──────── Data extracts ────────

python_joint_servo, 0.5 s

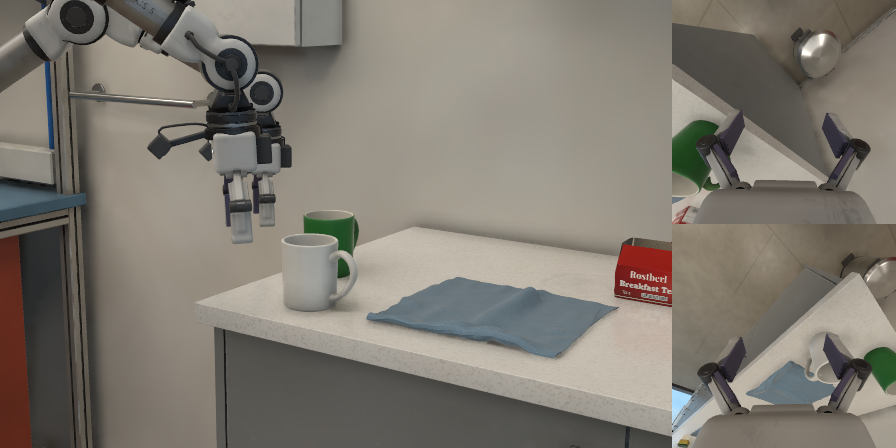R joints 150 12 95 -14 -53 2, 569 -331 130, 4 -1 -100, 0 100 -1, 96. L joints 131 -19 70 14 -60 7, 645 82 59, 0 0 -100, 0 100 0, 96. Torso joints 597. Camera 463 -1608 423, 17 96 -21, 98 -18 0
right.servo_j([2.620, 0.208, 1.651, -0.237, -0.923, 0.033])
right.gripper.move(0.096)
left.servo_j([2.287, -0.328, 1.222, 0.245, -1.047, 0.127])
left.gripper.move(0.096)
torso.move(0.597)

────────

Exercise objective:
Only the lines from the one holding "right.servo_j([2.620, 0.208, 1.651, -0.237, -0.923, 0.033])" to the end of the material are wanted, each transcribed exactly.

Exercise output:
right.servo_j([2.620, 0.208, 1.651, -0.237, -0.923, 0.033])
right.gripper.move(0.096)
left.servo_j([2.287, -0.328, 1.222, 0.245, -1.047, 0.127])
left.gripper.move(0.096)
torso.move(0.597)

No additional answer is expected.